Face à ces réticences financières, la jeune femme explique : « Ici, en canine, nos clients nous limitent rarement quand nous leur proposons des examens complémentaires. Mais je fais toujours des devis, dont certains sont signés quand je ne sens pas bien les propriétaires. Et quand le prix est supérieur à 150 €, ils peuvent payer en deux fois, voire en quatre fois si la somme excède 450 €. Avant de conclure : l’enquête montre qu’un profond attachement perdure entre le client et son vétérinaire : son choix se fait d’ailleurs toujours davantage sur le bouche-à-oreille que sur les moyens modernes, tels que les sites Internet ou les avis en ligne. Ici, à Guérande, on tutoie même un tiers de nos clients ! Du temps, de l’attention, des manipulations douces… En canine surtout, cette relation de confiance est à cultiver si l’on veut conserver en pratique la bonne image que se fait a priori de nous le public. »

1. Thèse de Lydia Schlesser, Représentations sociétales du métier de vétérinaire en France en 2018 : résultats basés sur une enquête, Oniris, 2019. www.bit.ly/3mBwMH2

« Il faut changer notre image, surtout en rurale ! »

TÉMOIGNAGE ANONYME,

EXTRAIT DE LA THÈSE D’ANNE BERTOLIATTI-FONTANA (ALFORT 2019)1.

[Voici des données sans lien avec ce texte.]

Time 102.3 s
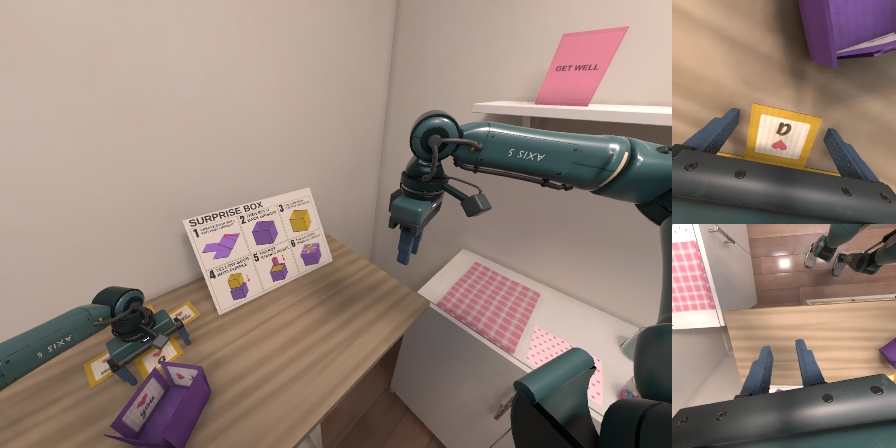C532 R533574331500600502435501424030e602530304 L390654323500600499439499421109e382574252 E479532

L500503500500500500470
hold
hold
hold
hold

En vérité, c’est toute l’image de la profession qui doit être modifiée ! Notamment la communication sur notre travail qui est, je trouve, très mauvaise : on donne une image trop rose du métier. Et aussi parce que les gens pensent que l’on est corvéable et qu’on est tout le temps à leur service. Rappeler à la population qu’on est des humains, avec une vie de famille, ça pourrait limiter les abus de certains propriétaires.

1. Thèse vétérinaire d’Anne Bertoliatti-Fontana, Conciliation vie personnelle et vie professionnelle chez les femmes vétérinaires - Enquête auprès d’étudiantes et de vétérinaires en exercice, École nationale vétérinaire d’Alfort, 2019.